Puke Lenden

Personal information
- Born: 4 January 1980 (age 45)
- Nationality: New Zealand
- Listed height: 195 cm (6 ft 5 in)

Career information
- High school: Napier Boys' (Napier, New Zealand)
- Playing career: 1998–2015
- Position: Shooting guard / small forward

Career history

As player:
- 1998: Hawke's Bay Hawks
- 1999: Auckland Rebels
- 2000–2002: Hawke's Bay Hawks
- 2003–2011: Waikato Titans/Pistons
- 2014: Southland Sharks
- 2015: Super City Rangers

As coach:
- 2013: Waikato Wizards

Career highlights and awards
- 3× NBL champion (1999, 2008, 2009); NBL Finals MVP (2008); FOPC All-Star Five (2013);

= Puke Lenden =

New Zealand basketball player and coach

Puke Lenden (born 4 January 1980) is a New Zealand former professional basketball player who played in the National Basketball League (NBL). He attended Napier Boys' High School in Napier, New Zealand.

After debuting in the NBL in 1998 with the Hawke's Bay Hawks, Lenden joined the Auckland Rebels in 1999 and won his first championship. He returned to the Hawks in 2000 and played there until the end of the 2002 season. Lenden moved to Waikato in 2003 and played for the Titans/Pistons until the end of the 2011 season. He won championships with the Pistons in 2008 and 2009, and was named Finals MVP in 2008. Following Waikato's withdrawal from the league in 2012, Lenden retired from the NBL.
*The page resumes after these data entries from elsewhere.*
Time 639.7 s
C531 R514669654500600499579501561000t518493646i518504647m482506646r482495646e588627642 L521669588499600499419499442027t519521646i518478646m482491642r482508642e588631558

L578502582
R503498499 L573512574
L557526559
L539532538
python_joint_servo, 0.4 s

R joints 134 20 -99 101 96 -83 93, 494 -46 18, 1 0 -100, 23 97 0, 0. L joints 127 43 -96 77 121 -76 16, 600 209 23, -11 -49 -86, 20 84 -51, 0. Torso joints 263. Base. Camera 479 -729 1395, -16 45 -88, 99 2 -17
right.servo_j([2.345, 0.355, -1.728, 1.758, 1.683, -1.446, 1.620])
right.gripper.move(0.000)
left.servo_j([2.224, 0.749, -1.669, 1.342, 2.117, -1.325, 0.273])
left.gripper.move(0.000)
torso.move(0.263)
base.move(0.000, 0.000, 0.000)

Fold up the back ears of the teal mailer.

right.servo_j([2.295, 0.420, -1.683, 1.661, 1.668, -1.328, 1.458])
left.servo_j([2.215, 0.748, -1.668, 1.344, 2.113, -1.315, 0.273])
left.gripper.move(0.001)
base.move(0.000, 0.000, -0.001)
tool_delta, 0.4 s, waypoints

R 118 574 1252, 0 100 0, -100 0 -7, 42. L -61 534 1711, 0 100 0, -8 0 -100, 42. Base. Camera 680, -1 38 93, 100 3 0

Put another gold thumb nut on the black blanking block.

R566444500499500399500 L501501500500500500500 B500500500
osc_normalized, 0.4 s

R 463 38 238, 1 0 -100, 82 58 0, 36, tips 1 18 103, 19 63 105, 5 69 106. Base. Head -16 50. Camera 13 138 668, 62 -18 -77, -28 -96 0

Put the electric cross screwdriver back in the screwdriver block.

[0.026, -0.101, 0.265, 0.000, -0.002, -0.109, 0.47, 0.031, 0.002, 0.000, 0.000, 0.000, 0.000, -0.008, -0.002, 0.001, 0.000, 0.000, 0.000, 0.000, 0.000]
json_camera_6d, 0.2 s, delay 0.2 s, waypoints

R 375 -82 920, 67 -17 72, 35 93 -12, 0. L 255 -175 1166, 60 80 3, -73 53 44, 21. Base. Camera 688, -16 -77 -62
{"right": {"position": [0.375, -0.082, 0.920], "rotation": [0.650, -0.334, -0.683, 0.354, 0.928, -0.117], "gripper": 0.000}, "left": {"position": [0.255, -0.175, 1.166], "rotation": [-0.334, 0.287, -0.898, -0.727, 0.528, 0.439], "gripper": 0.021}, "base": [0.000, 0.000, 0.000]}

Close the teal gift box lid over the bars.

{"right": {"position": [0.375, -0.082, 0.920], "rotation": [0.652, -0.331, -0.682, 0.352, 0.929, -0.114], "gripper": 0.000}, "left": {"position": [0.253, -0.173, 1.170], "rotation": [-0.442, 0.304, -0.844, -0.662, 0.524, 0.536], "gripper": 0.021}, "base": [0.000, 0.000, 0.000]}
In 2013, Lenden coached the Waikato Wizards women's side and played for the NZ Maori team that won gold at the FIBA Oceania Pacific Championship.

Lenden came out of retirement in June 2014 to help the Southland Sharks, after the team lost four players to suspension. He continued on in the NBL in 2015, playing his final season with the Super City Rangers.